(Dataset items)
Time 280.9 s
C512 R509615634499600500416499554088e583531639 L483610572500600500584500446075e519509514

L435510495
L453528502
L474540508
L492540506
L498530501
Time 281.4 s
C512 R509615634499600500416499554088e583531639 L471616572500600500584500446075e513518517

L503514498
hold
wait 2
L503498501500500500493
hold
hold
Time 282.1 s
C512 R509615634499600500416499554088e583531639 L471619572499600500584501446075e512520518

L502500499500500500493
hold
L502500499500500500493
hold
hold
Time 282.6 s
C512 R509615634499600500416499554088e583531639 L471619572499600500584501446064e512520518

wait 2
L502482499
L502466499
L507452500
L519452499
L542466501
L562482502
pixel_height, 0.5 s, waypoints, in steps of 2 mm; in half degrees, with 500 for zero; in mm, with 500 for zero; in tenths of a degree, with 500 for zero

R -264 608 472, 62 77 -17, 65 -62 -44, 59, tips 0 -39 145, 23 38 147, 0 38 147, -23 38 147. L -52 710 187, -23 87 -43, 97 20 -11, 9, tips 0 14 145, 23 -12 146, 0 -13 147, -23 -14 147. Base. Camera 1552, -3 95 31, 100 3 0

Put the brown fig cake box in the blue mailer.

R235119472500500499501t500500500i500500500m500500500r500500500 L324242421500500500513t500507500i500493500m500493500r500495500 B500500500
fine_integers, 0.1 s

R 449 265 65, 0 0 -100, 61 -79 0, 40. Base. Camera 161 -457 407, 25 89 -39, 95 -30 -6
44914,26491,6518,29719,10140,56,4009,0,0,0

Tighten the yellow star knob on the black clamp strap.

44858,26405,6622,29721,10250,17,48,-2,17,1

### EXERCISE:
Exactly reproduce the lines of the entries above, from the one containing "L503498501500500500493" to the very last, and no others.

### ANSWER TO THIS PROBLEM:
L503498501500500500493
hold
hold
Time 282.1 s
C512 R509615634499600500416499554088e583531639 L471619572499600500584501446075e512520518

L502500499500500500493
hold
L502500499500500500493
hold
hold
Time 282.6 s
C512 R509615634499600500416499554088e583531639 L471619572499600500584501446064e512520518

wait 2
L502482499
L502466499
L507452500
L519452499
L542466501
L562482502
pixel_height, 0.5 s, waypoints, in steps of 2 mm; in half degrees, with 500 for zero; in mm, with 500 for zero; in tenths of a degree, with 500 for zero

R -264 608 472, 62 77 -17, 65 -62 -44, 59, tips 0 -39 145, 23 38 147, 0 38 147, -23 38 147. L -52 710 187, -23 87 -43, 97 20 -11, 9, tips 0 14 145, 23 -12 146, 0 -13 147, -23 -14 147. Base. Camera 1552, -3 95 31, 100 3 0

Put the brown fig cake box in the blue mailer.

R235119472500500499501t500500500i500500500m500500500r500500500 L324242421500500500513t500507500i500493500m500493500r500495500 B500500500
fine_integers, 0.1 s

R 449 265 65, 0 0 -100, 61 -79 0, 40. Base. Camera 161 -457 407, 25 89 -39, 95 -30 -6
44914,26491,6518,29719,10140,56,4009,0,0,0

Tighten the yellow star knob on the black clamp strap.

44858,26405,6622,29721,10250,17,48,-2,17,1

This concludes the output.